Yesterday I listened to a RN program from a Writers Festival, and heard four  prominent crime writers talking about their work, and I realised I didn’t have the slightest interest in what any of them had to say, nor the kind of work they were describing, and further realised I really had no idea what (contemporary) crime fiction was, but listening to them I understood that it is a highly ossified convention-driven genre with a very prescriptive idea of what is and is not (true) crime. This made me think that marketing has basically destroyed writing and writers (who in this program sounded like git celebrities) and that if it is true people are reading more than they did fifty years ago (or at least selling more books), they must by and large reading work that is interchangeable with commercial cinema and television.

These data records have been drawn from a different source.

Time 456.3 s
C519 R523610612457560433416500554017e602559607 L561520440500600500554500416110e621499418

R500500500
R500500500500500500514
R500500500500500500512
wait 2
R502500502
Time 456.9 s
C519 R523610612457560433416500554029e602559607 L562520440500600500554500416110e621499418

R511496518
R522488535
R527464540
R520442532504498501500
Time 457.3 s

This made me face the demon I mentioned to you the other day, the fear that I’m turning into a unprincipled huckster flogging my wares by whatever means I can. I thought film had become a brothel, but after listening to these authors I thought they could probably give lessons in how low you need to go, which on the evidence looks almost plutonic.

Which is all by way of saying that I think your self-publishing idea is fantastic, but I think we can add a new element to the mix (I’m sure this has already been part of your conversation with the others, so just consider what I am about to say my catchup): There has been a way in which we all (the planet at large) has been suckered into the idea that what the internet is useful for is flogging stuff – expanding the potential market – etc etc, and this has led us down the dark paths of marketing-thought, trying to imagine what sort of stunt we could use to promote our own stuff (or “shit” as I believe the true marketer would term it in professional circumstances) and so we have ignored or forgotten the truly liberating implications of the net and allowed ourselves (myself) to become a (rather unsuccessful) prostitute(s).

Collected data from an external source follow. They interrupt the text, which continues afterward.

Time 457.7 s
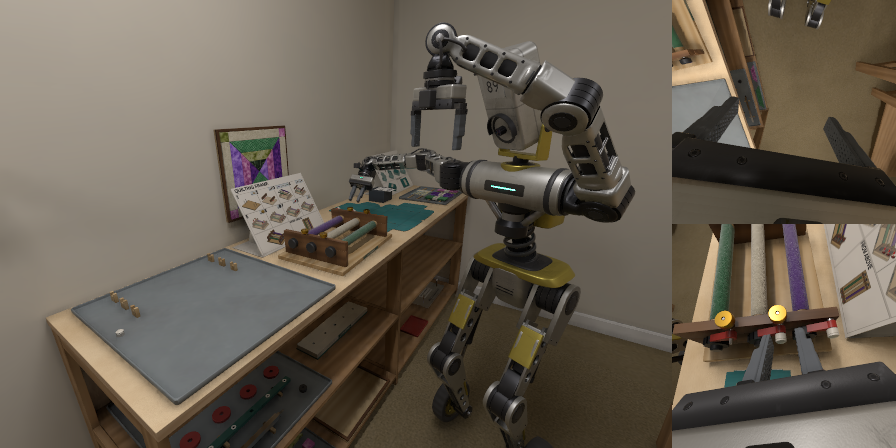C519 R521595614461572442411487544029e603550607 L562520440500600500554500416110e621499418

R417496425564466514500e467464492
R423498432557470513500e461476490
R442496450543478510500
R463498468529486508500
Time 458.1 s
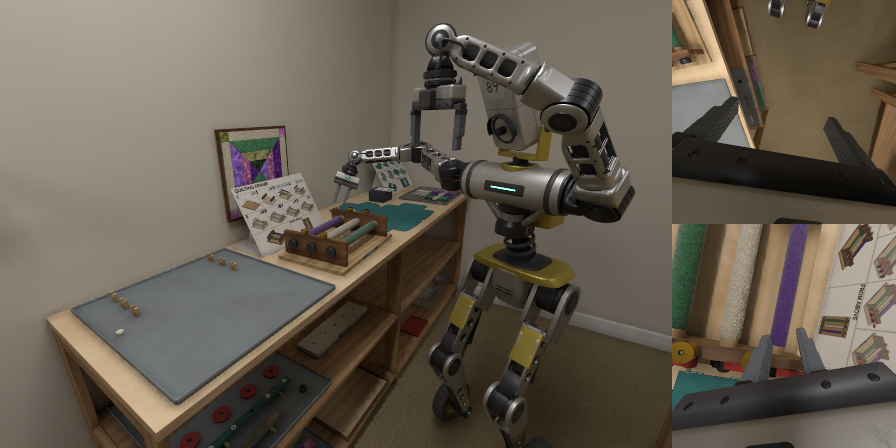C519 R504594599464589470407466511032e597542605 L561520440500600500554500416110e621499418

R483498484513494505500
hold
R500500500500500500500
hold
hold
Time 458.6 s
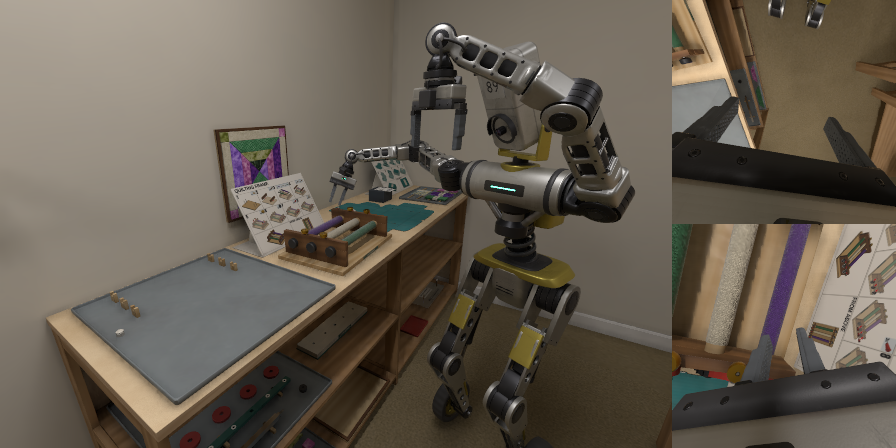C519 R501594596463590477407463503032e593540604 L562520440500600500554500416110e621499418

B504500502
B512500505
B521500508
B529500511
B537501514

SOoooo, I want to take a pledge (maybe a pledge like the original DOGME pledge) that I will never use the words “market”, “customer”, “client” or such-like disgusting, predatory and utilitarian terms myself, or allow them to pass unchallenged in my presence, again; and that from now on, I will use the terms we used to use, namely our audience or readers or reader, for those people with whom we explore the worlds we as writers and audience members and readers ourselves wish to open up and be opened up for us. They are our friends and colleagues  – or enemies to be destroyed, as case may be – and not our customers and meal-tickets to be cultivated and tricked.

AND I would like to propose that your group – of whom I would love to be a member – should include a loud, obstreperous and rude manifesto on the proposed website of our intention to join and expand the warfront of the revolution in publishing, seizing the opportunities the internet has offered to eradicate the debasement of what once was regarded by many as a fine art into the vilest street trade, a machine spewing Crime, Action, Lyrical Realism, Erotica, Young Adult, Australiana, etc upon tedious etc into an increasingly cynical readership (who may indeed buy a book, but more and more often never finish it). And that instead of what might be called a Happy Meal for the Mind (though less and less so, and I’m not sure when the mind was last a consideration at all) our readers will be offered the quirky, savage and individual offerings of indie fiction and the adventure of taking up the challenge of the internet themselves, and engaging in what we used to call exploring literature.

Like the film actors, directors and writers who established the once great United Artists studio trying to wrest creative control back from the executives and moneymen, we wish to reclaim the book for the people whose hearts and souls go into them, and for the readers who cherish them. And what is magic about the moment is that the technology is allowing us to do exactly that. The time is ripe, the stakes are high and the old world is dead, but the light that is shining through the crack of the future is blinding, and we know it’s time to act.

 Wuthering Ink – Our mission is to change the world one book at a time.